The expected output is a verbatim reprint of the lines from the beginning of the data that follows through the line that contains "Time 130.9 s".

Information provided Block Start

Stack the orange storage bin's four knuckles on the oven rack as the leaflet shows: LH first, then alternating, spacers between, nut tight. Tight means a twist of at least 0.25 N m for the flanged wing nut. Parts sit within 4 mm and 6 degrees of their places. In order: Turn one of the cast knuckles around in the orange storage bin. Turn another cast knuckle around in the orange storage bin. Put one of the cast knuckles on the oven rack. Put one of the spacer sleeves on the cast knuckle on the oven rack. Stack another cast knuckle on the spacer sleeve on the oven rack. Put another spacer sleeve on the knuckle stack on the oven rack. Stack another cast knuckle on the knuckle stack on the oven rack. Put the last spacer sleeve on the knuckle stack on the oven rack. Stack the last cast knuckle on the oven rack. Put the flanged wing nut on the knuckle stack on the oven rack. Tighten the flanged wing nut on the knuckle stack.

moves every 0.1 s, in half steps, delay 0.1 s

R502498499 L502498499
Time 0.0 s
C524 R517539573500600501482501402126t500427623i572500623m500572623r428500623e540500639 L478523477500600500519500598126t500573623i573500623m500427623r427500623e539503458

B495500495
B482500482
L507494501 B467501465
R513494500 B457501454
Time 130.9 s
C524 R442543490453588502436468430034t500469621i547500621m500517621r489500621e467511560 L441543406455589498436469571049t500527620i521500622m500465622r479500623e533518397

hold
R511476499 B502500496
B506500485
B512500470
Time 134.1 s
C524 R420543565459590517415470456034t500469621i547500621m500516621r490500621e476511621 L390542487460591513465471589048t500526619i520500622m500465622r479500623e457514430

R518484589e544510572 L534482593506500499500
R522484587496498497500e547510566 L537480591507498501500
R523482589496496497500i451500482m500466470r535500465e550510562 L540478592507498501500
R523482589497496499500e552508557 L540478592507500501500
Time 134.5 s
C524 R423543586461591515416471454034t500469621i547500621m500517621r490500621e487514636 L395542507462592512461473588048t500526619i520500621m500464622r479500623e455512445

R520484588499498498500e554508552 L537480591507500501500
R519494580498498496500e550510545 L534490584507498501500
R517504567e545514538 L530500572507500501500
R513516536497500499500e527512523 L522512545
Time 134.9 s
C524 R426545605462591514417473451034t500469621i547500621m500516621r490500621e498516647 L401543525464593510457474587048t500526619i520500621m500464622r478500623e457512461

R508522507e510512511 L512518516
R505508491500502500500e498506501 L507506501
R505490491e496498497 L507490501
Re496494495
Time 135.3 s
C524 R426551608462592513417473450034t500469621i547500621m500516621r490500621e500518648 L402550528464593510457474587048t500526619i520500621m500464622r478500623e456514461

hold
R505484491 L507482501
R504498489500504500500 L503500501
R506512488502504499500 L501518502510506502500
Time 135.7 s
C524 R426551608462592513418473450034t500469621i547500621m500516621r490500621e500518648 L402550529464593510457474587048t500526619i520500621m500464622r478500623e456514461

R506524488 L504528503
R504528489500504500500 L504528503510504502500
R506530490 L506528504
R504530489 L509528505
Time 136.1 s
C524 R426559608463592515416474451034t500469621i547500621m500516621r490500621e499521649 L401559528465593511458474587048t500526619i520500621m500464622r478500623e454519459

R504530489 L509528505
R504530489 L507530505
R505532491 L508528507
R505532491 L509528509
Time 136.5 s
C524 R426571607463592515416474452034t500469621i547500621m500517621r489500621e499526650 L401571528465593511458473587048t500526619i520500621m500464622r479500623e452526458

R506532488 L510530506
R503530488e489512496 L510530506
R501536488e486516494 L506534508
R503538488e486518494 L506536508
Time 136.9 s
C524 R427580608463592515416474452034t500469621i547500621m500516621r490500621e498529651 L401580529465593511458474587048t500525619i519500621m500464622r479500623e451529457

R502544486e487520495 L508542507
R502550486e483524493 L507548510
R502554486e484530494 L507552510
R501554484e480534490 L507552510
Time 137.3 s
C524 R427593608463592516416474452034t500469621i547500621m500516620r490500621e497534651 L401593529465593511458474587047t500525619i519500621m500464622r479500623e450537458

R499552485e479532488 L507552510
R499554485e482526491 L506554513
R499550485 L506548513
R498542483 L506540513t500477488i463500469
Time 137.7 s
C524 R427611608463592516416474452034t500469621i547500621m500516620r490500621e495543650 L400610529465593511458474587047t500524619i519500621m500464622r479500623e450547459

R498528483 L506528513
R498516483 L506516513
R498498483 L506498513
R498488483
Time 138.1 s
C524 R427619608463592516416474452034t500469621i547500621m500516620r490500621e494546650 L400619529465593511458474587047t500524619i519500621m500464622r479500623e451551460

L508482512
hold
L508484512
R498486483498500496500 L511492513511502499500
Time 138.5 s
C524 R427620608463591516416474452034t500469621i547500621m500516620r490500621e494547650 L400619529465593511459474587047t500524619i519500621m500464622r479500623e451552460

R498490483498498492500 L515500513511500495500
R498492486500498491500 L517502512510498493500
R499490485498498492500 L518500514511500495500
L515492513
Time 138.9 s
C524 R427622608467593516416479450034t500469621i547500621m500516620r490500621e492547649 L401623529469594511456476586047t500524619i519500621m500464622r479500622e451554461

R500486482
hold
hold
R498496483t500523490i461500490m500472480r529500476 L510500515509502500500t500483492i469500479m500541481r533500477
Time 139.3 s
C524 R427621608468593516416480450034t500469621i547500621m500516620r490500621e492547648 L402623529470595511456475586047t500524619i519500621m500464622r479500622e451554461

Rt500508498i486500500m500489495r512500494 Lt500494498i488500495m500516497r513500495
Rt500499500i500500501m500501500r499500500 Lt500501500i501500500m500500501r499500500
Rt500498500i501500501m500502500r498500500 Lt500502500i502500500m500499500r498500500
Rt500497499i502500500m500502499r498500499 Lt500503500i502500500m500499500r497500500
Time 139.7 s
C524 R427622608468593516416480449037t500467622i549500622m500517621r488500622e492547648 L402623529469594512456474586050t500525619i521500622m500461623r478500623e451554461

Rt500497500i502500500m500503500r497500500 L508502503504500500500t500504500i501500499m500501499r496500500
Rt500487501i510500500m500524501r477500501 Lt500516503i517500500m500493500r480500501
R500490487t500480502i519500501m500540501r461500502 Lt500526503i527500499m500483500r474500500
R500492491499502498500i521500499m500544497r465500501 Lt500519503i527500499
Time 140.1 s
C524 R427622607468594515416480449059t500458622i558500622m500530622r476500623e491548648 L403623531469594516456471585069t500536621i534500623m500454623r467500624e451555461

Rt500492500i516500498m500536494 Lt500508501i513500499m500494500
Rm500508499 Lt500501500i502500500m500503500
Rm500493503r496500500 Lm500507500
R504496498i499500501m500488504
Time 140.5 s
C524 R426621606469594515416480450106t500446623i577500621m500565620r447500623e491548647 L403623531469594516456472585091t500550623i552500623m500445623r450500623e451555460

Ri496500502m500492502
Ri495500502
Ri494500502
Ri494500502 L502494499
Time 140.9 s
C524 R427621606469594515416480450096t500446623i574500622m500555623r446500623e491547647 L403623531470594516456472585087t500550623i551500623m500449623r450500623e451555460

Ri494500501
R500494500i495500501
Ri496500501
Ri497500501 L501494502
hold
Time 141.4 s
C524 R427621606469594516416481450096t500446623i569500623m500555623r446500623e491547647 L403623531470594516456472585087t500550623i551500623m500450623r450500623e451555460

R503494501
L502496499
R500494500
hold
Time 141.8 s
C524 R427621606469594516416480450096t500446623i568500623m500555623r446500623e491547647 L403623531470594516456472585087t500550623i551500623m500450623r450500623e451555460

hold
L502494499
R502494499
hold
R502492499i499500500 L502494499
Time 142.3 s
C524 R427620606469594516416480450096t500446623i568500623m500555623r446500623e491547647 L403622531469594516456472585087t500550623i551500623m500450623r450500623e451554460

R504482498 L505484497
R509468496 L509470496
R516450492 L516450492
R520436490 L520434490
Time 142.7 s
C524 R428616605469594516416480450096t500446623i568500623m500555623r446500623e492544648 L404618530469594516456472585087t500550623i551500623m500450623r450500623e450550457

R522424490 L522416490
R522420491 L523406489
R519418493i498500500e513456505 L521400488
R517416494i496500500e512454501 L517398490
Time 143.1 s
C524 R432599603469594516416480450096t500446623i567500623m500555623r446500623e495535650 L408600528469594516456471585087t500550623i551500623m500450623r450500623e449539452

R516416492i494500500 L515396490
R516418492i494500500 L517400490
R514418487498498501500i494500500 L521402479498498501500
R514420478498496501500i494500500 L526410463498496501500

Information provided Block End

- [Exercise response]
Stack the orange storage bin's four knuckles on the oven rack as the leaflet shows: LH first, then alternating, spacers between, nut tight. Tight means a twist of at least 0.25 N m for the flanged wing nut. Parts sit within 4 mm and 6 degrees of their places. In order: Turn one of the cast knuckles around in the orange storage bin. Turn another cast knuckle around in the orange storage bin. Put one of the cast knuckles on the oven rack. Put one of the spacer sleeves on the cast knuckle on the oven rack. Stack another cast knuckle on the spacer sleeve on the oven rack. Put another spacer sleeve on the knuckle stack on the oven rack. Stack another cast knuckle on the knuckle stack on the oven rack. Put the last spacer sleeve on the knuckle stack on the oven rack. Stack the last cast knuckle on the oven rack. Put the flanged wing nut on the knuckle stack on the oven rack. Tighten the flanged wing nut on the knuckle stack.

moves every 0.1 s, in half steps, delay 0.1 s

R502498499 L502498499
Time 0.0 s
C524 R517539573500600501482501402126t500427623i572500623m500572623r428500623e540500639 L478523477500600500519500598126t500573623i573500623m500427623r427500623e539503458

B495500495
B482500482
L507494501 B467501465
R513494500 B457501454
Time 130.9 s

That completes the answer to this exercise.